Salih Dursun gibi oyuncular beni tribünde deli ediyor, gol atan herhangi bir futbolcuya tepki vermiyorken gereksiz yere ortamı geren bu tarz oyuncuları kabullenemiyorum. Salih Dursun onların başında geliyor. Hiç yoktan takımın en bu olaylardan uzak adamı Markovic'e saldırdı.
Sahi Markovic o pozisyon neden sarı kart gördü? Hakemin skandalıdır.
Kornere çıktığı bariz olan pozisyon ısrarla taç kullandıran hakeme de ne desek az. O pozisyon gol olması da iyi oldu.

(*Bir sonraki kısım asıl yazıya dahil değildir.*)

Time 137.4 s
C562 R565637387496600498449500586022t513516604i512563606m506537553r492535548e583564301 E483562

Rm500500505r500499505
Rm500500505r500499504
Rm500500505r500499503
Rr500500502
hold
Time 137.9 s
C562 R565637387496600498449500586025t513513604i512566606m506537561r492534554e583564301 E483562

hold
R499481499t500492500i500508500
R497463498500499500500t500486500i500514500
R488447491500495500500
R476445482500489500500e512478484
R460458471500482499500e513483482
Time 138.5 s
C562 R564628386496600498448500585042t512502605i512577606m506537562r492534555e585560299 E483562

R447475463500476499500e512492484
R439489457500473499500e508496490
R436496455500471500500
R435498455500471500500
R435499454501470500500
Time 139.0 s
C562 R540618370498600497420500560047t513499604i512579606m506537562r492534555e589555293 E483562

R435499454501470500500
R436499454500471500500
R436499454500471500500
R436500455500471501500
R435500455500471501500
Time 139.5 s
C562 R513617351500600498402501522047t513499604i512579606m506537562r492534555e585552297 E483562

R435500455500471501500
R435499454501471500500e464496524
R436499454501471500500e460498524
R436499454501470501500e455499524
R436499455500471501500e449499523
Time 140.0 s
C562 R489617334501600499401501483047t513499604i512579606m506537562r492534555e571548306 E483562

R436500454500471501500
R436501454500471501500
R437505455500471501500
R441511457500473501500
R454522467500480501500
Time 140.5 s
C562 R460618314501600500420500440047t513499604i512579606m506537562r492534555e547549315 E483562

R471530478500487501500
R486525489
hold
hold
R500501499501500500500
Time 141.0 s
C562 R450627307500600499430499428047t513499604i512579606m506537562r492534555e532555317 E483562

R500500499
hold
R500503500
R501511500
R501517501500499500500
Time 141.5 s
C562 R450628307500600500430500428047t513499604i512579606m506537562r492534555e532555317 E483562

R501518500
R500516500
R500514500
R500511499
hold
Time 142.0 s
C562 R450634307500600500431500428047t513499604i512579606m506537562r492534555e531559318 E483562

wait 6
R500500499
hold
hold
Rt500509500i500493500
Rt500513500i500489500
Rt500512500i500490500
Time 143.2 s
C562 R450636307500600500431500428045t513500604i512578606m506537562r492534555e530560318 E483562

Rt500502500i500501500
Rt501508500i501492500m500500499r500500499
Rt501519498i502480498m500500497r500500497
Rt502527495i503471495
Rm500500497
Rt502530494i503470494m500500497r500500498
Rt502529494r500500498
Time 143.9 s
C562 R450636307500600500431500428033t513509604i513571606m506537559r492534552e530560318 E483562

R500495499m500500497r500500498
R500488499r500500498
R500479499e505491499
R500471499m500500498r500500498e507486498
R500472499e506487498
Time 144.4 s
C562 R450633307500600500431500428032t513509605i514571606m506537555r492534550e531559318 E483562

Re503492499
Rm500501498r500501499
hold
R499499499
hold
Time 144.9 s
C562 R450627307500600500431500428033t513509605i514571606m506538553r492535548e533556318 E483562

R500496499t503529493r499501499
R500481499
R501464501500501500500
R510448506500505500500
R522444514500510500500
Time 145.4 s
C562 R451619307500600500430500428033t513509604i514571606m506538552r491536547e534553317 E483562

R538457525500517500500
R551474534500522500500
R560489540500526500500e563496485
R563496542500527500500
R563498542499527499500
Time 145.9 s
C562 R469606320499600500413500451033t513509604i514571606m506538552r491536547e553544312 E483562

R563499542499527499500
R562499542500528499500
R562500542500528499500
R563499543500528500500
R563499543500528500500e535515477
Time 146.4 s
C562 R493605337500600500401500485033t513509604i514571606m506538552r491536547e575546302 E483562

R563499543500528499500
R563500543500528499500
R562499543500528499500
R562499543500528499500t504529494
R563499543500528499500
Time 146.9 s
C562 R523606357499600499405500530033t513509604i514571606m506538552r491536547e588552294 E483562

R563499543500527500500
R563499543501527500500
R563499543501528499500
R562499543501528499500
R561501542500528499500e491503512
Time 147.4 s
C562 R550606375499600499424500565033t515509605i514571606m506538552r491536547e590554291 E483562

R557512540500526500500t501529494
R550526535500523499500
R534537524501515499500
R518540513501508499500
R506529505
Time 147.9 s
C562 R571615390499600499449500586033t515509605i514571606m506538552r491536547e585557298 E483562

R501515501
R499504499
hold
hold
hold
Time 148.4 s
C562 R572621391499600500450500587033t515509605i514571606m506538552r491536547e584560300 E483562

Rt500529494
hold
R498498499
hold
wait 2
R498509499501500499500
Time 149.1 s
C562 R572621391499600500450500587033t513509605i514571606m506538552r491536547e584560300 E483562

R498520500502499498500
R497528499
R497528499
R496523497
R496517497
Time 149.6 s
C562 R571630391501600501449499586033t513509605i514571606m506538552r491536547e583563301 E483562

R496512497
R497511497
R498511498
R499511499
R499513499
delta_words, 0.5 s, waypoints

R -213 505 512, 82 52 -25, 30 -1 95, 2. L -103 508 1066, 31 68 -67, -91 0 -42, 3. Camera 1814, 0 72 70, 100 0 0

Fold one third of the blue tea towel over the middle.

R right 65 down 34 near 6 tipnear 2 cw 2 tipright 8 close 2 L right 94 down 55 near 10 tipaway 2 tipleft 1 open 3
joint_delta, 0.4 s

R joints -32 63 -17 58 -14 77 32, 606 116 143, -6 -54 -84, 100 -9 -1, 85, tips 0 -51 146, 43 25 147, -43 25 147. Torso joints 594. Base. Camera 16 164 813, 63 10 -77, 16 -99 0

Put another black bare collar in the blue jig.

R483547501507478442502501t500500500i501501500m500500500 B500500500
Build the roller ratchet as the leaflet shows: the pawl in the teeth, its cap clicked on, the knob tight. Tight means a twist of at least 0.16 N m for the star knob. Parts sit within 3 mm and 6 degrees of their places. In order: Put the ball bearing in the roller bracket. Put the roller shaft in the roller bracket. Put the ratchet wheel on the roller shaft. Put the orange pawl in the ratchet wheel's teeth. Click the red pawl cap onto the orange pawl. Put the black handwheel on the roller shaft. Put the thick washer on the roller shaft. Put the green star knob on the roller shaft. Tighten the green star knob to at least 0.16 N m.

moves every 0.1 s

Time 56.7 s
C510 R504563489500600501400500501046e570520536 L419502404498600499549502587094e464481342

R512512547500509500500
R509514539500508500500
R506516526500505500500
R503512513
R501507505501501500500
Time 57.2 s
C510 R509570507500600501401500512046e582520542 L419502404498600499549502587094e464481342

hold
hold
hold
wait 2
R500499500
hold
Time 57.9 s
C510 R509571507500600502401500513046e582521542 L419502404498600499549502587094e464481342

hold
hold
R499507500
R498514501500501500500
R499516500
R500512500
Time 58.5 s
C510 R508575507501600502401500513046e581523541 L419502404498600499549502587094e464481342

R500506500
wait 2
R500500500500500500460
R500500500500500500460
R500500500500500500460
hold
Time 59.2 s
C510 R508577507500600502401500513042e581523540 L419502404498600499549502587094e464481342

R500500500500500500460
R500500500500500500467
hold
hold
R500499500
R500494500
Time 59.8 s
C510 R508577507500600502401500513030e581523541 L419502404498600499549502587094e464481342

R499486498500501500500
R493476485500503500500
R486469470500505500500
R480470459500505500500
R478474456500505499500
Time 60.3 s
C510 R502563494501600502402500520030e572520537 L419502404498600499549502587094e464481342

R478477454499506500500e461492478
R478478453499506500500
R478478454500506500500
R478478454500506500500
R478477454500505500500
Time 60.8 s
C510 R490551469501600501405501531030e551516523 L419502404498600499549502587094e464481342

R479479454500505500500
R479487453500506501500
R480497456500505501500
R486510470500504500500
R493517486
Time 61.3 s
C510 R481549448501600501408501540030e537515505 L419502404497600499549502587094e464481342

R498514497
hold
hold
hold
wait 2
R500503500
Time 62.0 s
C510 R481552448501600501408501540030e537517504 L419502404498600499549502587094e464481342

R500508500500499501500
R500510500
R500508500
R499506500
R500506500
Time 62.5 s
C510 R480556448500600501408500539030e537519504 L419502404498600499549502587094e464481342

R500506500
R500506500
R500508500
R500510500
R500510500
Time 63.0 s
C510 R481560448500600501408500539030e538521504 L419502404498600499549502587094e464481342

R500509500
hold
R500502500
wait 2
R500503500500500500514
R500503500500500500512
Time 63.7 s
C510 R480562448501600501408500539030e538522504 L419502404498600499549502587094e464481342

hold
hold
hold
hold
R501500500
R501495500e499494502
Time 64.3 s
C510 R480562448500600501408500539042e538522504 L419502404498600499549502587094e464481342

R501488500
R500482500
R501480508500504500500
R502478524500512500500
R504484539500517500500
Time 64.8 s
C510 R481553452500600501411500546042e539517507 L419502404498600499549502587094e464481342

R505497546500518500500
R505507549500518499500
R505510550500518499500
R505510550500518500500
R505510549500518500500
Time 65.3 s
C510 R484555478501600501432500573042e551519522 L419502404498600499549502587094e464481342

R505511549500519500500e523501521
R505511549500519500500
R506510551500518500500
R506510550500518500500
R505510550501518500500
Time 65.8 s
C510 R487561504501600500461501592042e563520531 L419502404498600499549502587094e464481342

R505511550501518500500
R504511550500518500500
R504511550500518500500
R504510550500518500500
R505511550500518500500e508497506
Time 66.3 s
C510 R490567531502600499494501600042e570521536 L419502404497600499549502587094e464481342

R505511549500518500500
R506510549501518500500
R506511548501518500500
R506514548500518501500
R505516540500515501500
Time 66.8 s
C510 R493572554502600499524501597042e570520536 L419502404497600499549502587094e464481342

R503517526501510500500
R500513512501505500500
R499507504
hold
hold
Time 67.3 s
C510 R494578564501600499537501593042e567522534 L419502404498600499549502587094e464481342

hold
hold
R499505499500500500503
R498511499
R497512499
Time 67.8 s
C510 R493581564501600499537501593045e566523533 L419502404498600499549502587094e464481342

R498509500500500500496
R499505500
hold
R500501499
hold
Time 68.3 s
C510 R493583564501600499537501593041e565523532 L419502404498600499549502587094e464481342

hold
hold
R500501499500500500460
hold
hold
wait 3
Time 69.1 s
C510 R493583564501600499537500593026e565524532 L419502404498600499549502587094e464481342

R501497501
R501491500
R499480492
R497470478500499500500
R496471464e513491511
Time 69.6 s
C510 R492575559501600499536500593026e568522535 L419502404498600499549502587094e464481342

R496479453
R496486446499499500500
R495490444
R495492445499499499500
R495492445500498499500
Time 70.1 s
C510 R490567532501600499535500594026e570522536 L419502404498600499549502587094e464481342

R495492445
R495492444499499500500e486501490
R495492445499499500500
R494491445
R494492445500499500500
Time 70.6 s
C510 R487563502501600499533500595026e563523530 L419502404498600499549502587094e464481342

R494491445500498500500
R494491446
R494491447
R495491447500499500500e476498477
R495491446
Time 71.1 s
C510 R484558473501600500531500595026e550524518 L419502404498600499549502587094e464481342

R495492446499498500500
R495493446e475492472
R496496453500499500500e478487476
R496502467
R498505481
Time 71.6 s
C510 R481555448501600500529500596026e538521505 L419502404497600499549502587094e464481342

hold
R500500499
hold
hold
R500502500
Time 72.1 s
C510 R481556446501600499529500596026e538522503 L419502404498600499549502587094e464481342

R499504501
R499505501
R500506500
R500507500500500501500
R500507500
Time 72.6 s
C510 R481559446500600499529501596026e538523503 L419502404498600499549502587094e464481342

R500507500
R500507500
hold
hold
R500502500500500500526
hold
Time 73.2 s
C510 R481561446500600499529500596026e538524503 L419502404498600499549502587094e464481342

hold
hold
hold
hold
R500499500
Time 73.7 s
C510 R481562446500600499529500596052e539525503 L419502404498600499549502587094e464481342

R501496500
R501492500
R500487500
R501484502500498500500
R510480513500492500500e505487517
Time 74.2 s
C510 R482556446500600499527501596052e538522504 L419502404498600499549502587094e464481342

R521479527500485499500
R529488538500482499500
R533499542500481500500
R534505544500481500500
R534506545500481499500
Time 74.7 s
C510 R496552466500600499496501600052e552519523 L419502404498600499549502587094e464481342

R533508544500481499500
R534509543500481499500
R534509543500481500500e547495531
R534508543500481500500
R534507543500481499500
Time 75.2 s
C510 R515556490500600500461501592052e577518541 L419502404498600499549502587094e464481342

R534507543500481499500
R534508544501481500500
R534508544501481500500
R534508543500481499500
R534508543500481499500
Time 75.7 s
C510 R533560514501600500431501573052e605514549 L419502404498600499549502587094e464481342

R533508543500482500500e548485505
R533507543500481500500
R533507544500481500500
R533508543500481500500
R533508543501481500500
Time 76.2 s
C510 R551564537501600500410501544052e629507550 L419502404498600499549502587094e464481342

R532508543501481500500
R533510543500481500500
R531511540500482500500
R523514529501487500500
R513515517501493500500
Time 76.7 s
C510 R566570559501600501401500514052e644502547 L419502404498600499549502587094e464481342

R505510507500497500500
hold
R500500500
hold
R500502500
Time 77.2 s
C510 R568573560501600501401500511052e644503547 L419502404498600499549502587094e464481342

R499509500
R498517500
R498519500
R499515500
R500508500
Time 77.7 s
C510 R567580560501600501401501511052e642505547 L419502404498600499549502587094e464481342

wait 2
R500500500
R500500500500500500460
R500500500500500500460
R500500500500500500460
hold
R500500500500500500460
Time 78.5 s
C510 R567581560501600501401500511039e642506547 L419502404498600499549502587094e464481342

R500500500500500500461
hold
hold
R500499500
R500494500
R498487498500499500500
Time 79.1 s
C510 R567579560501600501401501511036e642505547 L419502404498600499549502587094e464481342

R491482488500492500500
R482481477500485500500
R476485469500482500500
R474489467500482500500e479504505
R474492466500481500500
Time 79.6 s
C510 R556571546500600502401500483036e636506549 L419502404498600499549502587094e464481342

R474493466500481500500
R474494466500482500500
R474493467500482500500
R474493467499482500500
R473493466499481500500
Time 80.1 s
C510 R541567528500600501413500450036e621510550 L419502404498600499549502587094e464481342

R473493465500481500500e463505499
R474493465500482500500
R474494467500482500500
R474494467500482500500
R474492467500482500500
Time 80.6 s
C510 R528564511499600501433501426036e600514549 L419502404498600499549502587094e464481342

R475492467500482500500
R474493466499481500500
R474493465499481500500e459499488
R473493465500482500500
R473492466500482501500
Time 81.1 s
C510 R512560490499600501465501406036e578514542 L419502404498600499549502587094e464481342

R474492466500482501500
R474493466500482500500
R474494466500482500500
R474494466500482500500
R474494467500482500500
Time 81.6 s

Sahaya yabancı madde atmak da ayıp, sahaya yabancı madde atan taraftarı polise ispiyonlamak da. Gerçi bu konu çok karışık. Bir taraftar yüzünden neden zarar göreyim? Ya hakeme falan gelse maçı terketse? Bu kadar iyi giderken buna gerek var mı? Dediğim gibi karışık konu.
Tribünler iyiydi, daha da iyi olacak gibi. Okul Açık ile Migros arasında gerginlikler de bitti. Artık karşılıklı tezahuratlar da yapılıyor, her iki taraf da sarı-lacivert-şampiyon-fener tezahuratına katılım da gösteriyor. Tribünler bir oldu.
Trabzon ya da x bir takım için kümeye diye bağırmak keyifli, ne küfür var ne başka bir şey. Hem iyice uyuz oluyorlar, hem harika atmosfer oluyor.
Kombineli taraftar olmak ayrıcalıktır.
38 bin kombine satan bir takımın maçına 37.500 taraftar geliyor. Kombinesi olup da başkasına neden aktarma yapmıyor insanlar anlamıyorum. Aktarmak da 2 dakika sürmüyor. Çok basit bir işlemi var.
Pazar günü Gaziantepspor deplasmanındayız. Kazanırsak güzel olacak.
10 Aralık Perşembe Celtic ve 13 Aralık Pazar Başakşehir maçlarında tribünde olacağım. Tabii öncesi parkta.
Hayat Fenerbahçe'yi yaşayarak çok güzel.